Q&A with the Listen Center

Kid Stuff magazine sends out a student reporter to interview a local nonprofit, business or person.

By Cameron Moote

I’m interviewing Lisa Saturley, who works at the Listen Center in Lebanon, not only to see what it is like to work at a nonprofit but also to see what it is like to help those in need.

Q. How was the Listen Center created?

A. In 1972, a group decided they would build a community garden and a food co-op, which quickly turned into a thrift store. This group also knew that some people needed help paying their bills, so if someone came in and said, “I need help; they are about to turn off my water” they would go to the till and take money out and give it to them. They would say, come volunteer with us sometime if you can.

Q. How does the whole system work?

A. People bring stuff in that their kids no longer use or have grown out of. It must be in good condition to accept. We don’t accept large electronics but tablets that are functional are acceptable and able to be sold after being tested. We have a total of four stores: three thrift stores that sell clothing and household goods and one that sells furniture. All the money we bring in from the stores goes back into our programs, staff and the stores themselves.

Q. Are there opportunities to volunteer at the Listen Center?

A. Our age group is 15 and up without an adult or parent. The parent must sign a permission slip to volunteer. Sometimes we work with the Sacred Heart Church to run programs.

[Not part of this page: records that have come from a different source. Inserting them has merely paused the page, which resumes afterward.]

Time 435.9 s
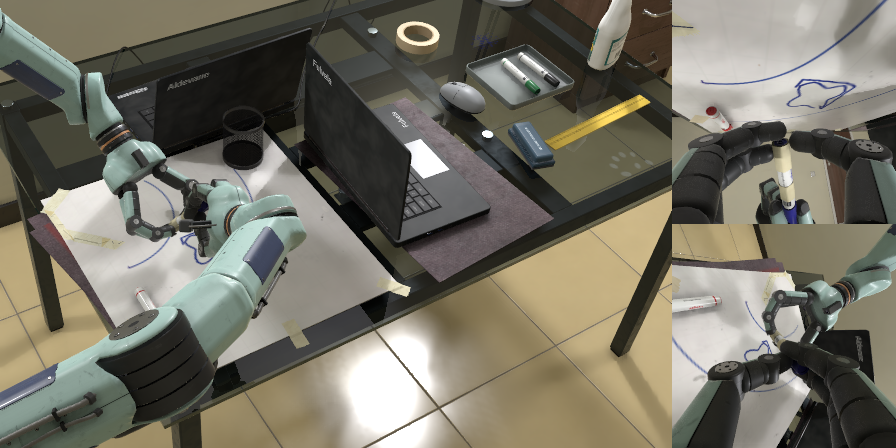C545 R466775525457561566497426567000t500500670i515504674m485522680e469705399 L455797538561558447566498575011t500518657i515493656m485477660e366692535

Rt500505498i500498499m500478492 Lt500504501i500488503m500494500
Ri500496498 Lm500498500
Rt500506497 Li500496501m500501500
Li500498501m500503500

Q. Why did you decide to work here?

A. The job I had before this was coordinating and scheduling staff. Here I coordinate and schedule volunteers. I’ve always liked helping those in need and I like working with the volunteers more. I also get holidays off, which is amazing.

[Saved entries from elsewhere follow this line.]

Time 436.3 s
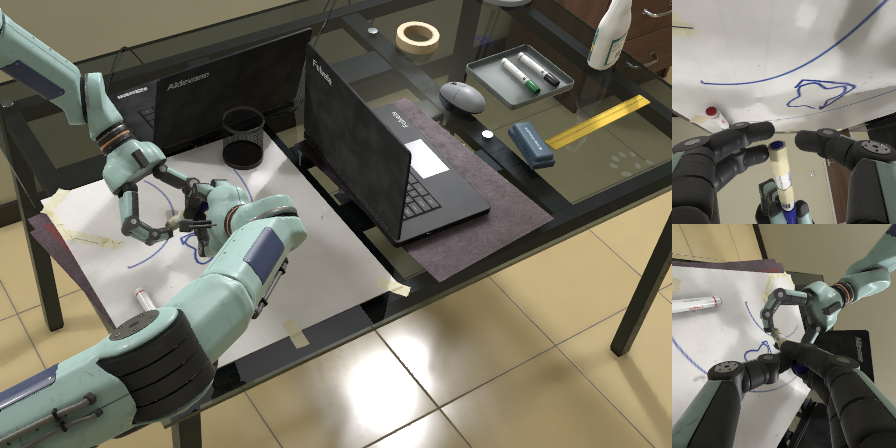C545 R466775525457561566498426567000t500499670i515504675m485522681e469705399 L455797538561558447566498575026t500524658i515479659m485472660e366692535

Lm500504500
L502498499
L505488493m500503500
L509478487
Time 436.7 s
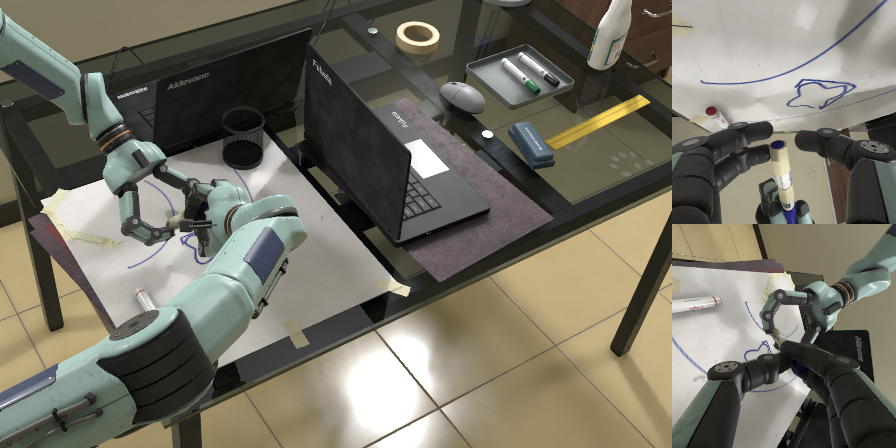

Q. What is it like to work at the Listen Center?

A. It’s very busy. Every day is different; we never know who is going to come in as an unscheduled client in need. It’s nice to be able to help people who need it.

Q. Do you work full time here?

A. Yes, we have seven full-time people and two part-time. We are hiring more part time in the stores. We rely a lot on volunteers, which bring in more money for kids’ programs.

Q. In the past, I have received a chance to go to a summer camp from one of Listen’s programs. Can you tell me a little more about how it works?

A. Summer camp scholarships are awarded to qualifying families. We get recommendations from schools and agencies, like DCF, that think our programs would benefit that certain kid.

Cameron Moote is a student at Lebanon Middle School. He likes to play the piano.